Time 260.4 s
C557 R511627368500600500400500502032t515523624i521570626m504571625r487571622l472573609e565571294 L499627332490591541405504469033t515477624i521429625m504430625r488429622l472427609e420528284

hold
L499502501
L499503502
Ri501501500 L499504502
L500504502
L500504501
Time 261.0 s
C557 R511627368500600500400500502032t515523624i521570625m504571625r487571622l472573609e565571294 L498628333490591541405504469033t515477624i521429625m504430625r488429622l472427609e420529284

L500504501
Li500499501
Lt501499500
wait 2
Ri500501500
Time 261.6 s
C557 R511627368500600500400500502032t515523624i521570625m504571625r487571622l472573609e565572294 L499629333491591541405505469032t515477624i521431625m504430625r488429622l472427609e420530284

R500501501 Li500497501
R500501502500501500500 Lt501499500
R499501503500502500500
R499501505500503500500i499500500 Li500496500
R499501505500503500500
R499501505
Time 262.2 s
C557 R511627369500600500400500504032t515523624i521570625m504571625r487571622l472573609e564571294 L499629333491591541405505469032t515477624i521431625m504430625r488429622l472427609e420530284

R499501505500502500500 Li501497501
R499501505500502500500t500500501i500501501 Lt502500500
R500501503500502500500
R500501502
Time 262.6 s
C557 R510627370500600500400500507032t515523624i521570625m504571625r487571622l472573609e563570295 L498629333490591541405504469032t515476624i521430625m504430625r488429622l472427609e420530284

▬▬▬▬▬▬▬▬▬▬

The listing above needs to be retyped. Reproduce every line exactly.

Time 260.4 s
C557 R511627368500600500400500502032t515523624i521570626m504571625r487571622l472573609e565571294 L499627332490591541405504469033t515477624i521429625m504430625r488429622l472427609e420528284

hold
L499502501
L499503502
Ri501501500 L499504502
L500504502
L500504501
Time 261.0 s
C557 R511627368500600500400500502032t515523624i521570625m504571625r487571622l472573609e565571294 L498628333490591541405504469033t515477624i521429625m504430625r488429622l472427609e420529284

L500504501
Li500499501
Lt501499500
wait 2
Ri500501500
Time 261.6 s
C557 R511627368500600500400500502032t515523624i521570625m504571625r487571622l472573609e565572294 L499629333491591541405505469032t515477624i521431625m504430625r488429622l472427609e420530284

R500501501 Li500497501
R500501502500501500500 Lt501499500
R499501503500502500500
R499501505500503500500i499500500 Li500496500
R499501505500503500500
R499501505
Time 262.2 s
C557 R511627369500600500400500504032t515523624i521570625m504571625r487571622l472573609e564571294 L499629333491591541405505469032t515477624i521431625m504430625r488429622l472427609e420530284

R499501505500502500500 Li501497501
R499501505500502500500t500500501i500501501 Lt502500500
R500501503500502500500
R500501502
Time 262.6 s
C557 R510627370500600500400500507032t515523624i521570625m504571625r487571622l472573609e563570295 L498629333490591541405504469032t515476624i521430625m504430625r488429622l472427609e420530284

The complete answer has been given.